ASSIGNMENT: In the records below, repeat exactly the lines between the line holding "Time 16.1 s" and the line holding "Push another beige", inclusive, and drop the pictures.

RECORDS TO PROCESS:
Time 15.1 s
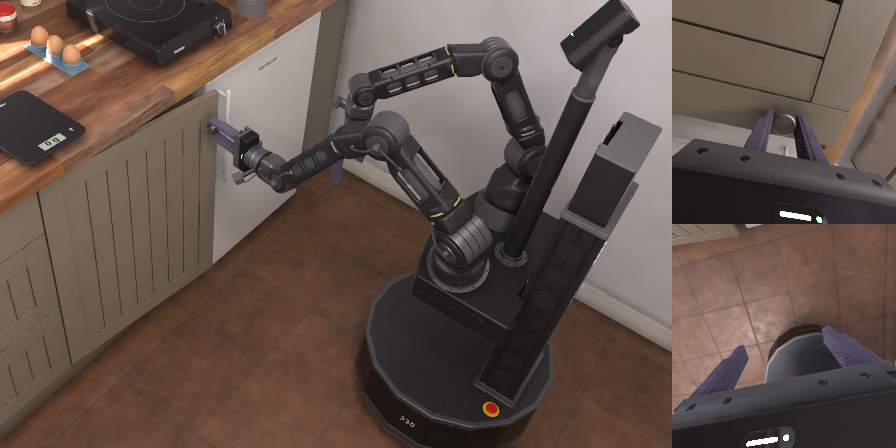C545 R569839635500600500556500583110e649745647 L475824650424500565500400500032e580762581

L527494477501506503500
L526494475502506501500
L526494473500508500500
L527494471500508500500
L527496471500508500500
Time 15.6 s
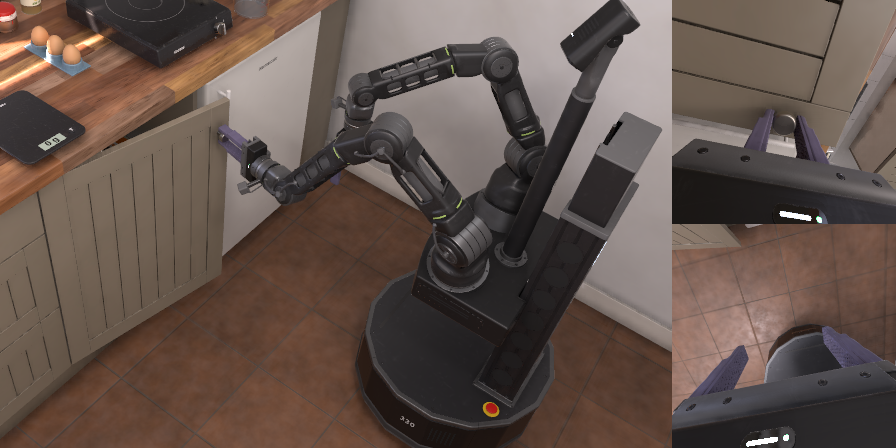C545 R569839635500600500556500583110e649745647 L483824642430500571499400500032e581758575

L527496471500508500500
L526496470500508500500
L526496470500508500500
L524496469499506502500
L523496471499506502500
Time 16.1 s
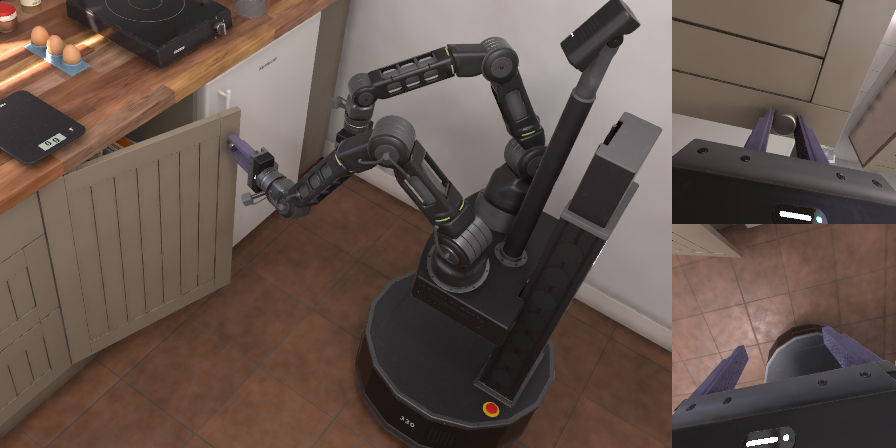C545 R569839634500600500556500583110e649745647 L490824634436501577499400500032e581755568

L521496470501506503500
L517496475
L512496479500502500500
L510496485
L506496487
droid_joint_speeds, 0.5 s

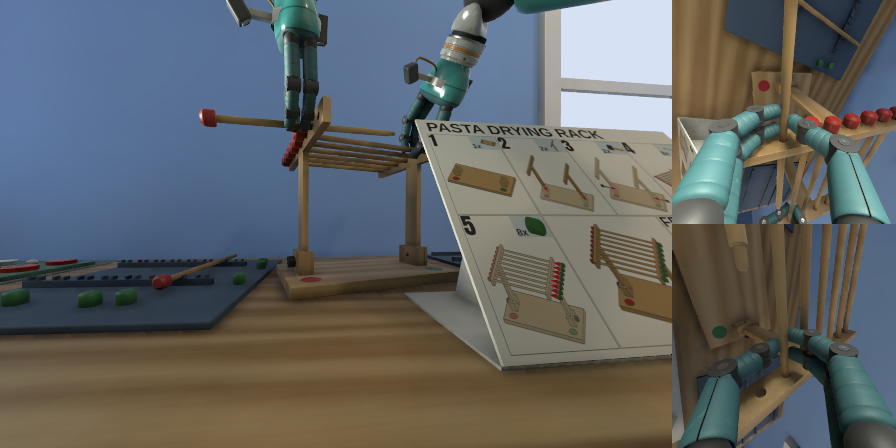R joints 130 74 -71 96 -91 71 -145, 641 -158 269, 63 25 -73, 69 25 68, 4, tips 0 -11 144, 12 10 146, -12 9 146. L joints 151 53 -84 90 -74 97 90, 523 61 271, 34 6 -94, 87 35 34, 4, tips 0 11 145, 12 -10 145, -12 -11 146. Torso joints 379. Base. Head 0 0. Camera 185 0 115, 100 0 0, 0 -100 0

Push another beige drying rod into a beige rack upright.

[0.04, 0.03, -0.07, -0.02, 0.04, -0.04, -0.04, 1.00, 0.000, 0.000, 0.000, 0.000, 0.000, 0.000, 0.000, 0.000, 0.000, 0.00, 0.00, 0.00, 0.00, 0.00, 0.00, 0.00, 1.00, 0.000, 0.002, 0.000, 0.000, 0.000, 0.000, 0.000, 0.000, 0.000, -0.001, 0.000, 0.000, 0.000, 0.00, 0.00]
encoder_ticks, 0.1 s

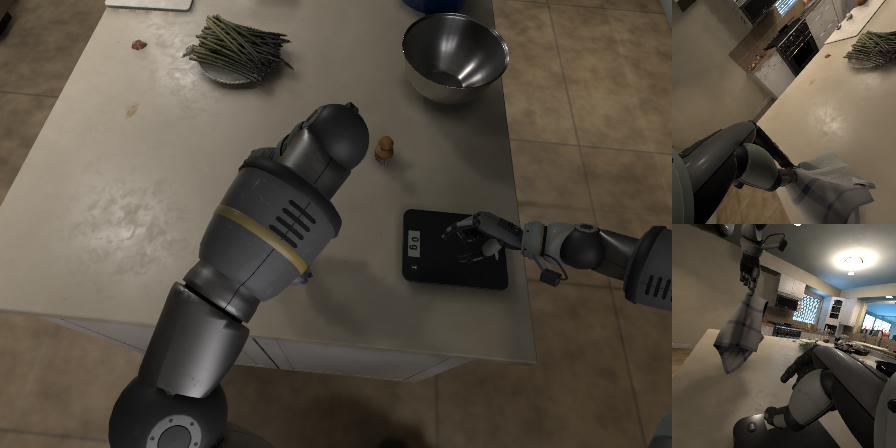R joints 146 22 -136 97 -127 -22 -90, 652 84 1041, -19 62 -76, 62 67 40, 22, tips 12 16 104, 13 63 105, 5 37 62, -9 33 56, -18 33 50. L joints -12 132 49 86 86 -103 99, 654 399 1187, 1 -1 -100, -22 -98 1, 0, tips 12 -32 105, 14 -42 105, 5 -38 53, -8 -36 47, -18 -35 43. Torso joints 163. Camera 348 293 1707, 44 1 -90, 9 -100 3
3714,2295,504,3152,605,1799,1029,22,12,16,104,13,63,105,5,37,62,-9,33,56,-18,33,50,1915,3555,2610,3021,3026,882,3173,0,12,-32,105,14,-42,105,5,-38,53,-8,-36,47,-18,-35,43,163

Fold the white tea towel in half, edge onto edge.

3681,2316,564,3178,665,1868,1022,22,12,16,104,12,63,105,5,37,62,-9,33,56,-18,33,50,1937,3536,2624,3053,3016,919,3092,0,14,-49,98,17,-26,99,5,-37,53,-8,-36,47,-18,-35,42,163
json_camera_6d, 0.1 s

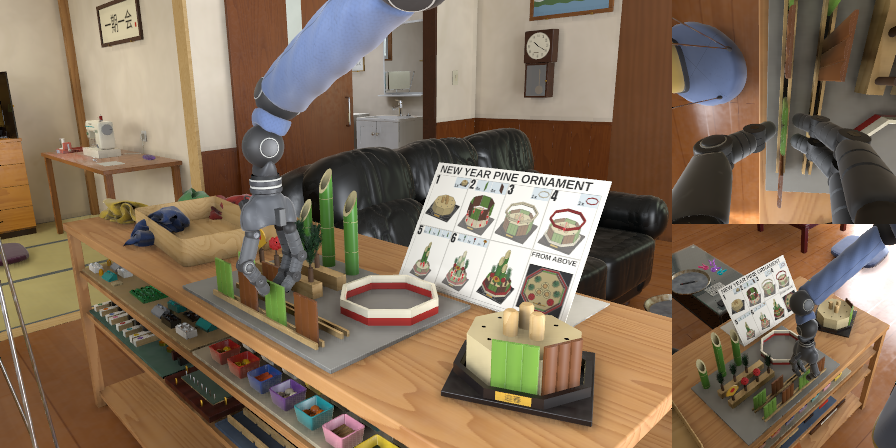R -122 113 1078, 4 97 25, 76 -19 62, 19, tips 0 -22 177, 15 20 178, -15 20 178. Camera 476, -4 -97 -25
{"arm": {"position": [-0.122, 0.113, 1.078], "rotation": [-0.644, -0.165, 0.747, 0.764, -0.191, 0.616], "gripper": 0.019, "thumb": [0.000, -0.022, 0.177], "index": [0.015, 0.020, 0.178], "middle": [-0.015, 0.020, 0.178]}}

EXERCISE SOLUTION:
Time 16.1 s
C545 R569839634500600500556500583110e649745647 L490824634436501577499400500032e581755568

L521496470501506503500
L517496475
L512496479500502500500
L510496485
L506496487
droid_joint_speeds, 0.5 s

R joints 130 74 -71 96 -91 71 -145, 641 -158 269, 63 25 -73, 69 25 68, 4, tips 0 -11 144, 12 10 146, -12 9 146. L joints 151 53 -84 90 -74 97 90, 523 61 271, 34 6 -94, 87 35 34, 4, tips 0 11 145, 12 -10 145, -12 -11 146. Torso joints 379. Base. Head 0 0. Camera 185 0 115, 100 0 0, 0 -100 0

Push another beige drying rod into a beige rack upright.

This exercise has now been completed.